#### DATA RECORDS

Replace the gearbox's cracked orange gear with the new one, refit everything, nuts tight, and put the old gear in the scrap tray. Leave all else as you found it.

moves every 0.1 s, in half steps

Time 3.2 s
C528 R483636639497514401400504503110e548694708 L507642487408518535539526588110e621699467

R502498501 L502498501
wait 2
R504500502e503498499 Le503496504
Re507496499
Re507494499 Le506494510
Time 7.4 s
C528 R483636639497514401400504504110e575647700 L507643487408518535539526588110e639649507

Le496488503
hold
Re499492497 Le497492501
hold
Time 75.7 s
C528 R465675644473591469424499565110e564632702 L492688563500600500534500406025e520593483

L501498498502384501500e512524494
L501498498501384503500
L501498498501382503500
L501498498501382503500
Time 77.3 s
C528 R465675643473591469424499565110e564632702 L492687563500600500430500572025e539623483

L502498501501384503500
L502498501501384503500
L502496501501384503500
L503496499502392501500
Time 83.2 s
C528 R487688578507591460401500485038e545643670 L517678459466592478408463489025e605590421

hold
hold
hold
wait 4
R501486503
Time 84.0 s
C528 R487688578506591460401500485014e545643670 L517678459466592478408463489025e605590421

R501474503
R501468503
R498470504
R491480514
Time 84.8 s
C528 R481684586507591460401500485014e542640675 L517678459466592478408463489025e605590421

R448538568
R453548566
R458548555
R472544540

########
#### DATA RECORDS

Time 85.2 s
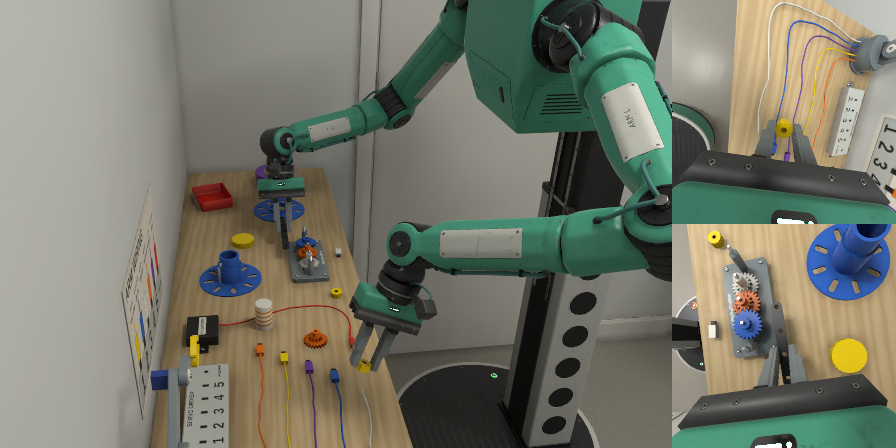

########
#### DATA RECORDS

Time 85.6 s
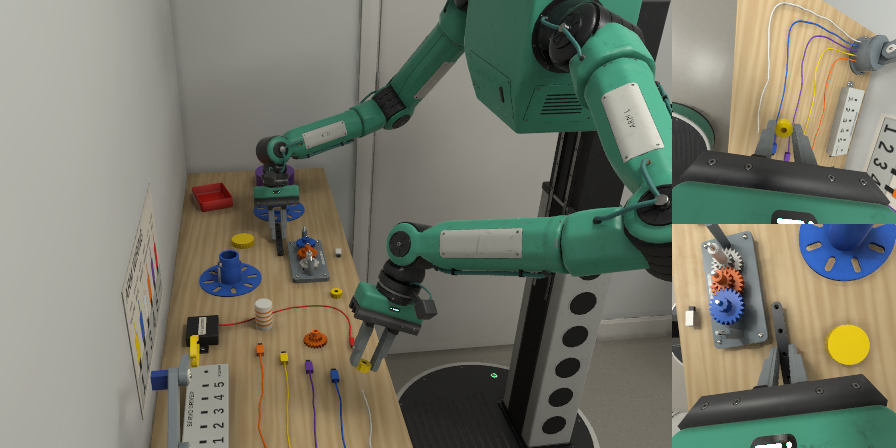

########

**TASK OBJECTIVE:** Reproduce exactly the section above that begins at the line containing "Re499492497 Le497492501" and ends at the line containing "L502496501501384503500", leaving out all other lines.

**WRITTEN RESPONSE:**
Re499492497 Le497492501
hold
Time 75.7 s
C528 R465675644473591469424499565110e564632702 L492688563500600500534500406025e520593483

L501498498502384501500e512524494
L501498498501384503500
L501498498501382503500
L501498498501382503500
Time 77.3 s
C528 R465675643473591469424499565110e564632702 L492687563500600500430500572025e539623483

L502498501501384503500
L502498501501384503500
L502496501501384503500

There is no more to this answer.